Transparenzhinweis: Dr. Stephan Weichert hat über mehrere Jahre mit dem News Partnerships Team von Meta zusammengearbeitet und für die Hamburg Media School (HMS) in den Jahren 2017 und 2019 Drittmittel in Höhe von mehreren Millionen Dollar zur Umsetzung eines von ihm entwickelten Weiterbildungsprogramms für Journalisten eingeworben, die der HMS zugeflossen sind. Christian Meiers Arbeitgeber Axel Springer kooperiert mit Meta im Rahmen von Facebook News.

Der Beitrag wurde in einer früheren Version veröffentlicht in: „Medium Magazin“, 01/2023, S. 52–53.

Bildnachweis: KI-Generiert.

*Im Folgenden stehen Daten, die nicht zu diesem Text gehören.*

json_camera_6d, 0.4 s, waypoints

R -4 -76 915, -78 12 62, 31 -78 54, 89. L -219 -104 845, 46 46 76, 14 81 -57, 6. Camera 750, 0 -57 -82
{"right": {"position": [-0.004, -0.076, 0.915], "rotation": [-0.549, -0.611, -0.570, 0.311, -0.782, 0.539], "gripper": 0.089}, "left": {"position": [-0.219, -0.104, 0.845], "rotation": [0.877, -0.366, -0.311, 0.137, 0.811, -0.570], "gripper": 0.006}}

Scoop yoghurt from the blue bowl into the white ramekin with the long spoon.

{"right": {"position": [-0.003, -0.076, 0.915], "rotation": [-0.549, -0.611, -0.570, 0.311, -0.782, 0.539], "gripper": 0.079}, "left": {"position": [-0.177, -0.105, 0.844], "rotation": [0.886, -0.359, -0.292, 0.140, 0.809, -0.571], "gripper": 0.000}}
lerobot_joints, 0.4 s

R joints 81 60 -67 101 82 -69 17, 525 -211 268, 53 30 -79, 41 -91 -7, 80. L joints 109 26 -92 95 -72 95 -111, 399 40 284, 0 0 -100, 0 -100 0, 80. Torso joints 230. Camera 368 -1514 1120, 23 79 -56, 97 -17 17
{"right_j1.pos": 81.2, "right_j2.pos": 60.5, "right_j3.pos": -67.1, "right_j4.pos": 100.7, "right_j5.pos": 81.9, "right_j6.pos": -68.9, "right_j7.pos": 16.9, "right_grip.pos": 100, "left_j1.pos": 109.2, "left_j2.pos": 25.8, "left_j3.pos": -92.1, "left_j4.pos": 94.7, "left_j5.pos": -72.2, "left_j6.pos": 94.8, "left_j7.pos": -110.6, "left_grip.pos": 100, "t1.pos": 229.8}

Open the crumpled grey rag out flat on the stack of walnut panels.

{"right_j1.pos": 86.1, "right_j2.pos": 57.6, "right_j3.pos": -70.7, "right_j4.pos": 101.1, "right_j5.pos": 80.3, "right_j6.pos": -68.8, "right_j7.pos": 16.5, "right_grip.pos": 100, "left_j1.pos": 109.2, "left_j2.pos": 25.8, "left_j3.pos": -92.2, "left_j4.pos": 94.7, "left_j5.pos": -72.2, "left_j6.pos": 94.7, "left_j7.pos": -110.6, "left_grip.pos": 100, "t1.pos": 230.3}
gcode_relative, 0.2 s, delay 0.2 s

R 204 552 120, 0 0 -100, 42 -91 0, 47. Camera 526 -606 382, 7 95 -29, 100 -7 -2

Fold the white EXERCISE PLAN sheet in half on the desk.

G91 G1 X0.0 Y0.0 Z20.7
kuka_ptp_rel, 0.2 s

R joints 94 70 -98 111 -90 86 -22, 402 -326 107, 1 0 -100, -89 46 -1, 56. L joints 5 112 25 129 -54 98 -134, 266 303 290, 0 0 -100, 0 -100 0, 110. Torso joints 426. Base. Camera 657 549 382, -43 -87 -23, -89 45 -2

NEWS DESERTS: KI-Zyklus zur Expansion von Nachrichtenwüsten und Pressesterben #8 © 2024 VOCER Institut für Digitale Resilienz

Christian Meier

Christian Meier ist seit 2015 Medienredakteur bei der „Welt“. Seine berufliche Laufbahn umfasst verschiedene Stationen. Als freier Journalist schrieb er u.a. für „Welt am Sonntag“, „die Zeit“, den „Tagesspiegel“, die NZZ und das „Medium Magazin“. Meier absolvierte ein Studium der Amerikanistik, Wirtschaftswissenschaften und Geschichte in Münster, Seattle (USA) und Berlin.

Foto: Privat

Stephan Weichert

Dr. Stephan Weichert ist Medien- und Kommunikationswissenschaftler. Gemeinsam mit dem Journalisten Alexander von Streit leitet er das unabhängige gemeinnützige VOCER Institut für Digitale Resilienz. Er ist Geschäftsführer und Leiter der Bildungsprogramme in der DIALODGE, einem neuen Resilienz- und Demokratiezentrum in Mustin bei Ratzeburg (Schleswig-Holstein) sowie Ko-Projektleiter des von der Bundesbeauftragten für Kultur und Medien (BKM) geförderten Forschungs- und Datenbankprojekts NPJ.news, das sich mit gemeinnützigem Journalismus befasst.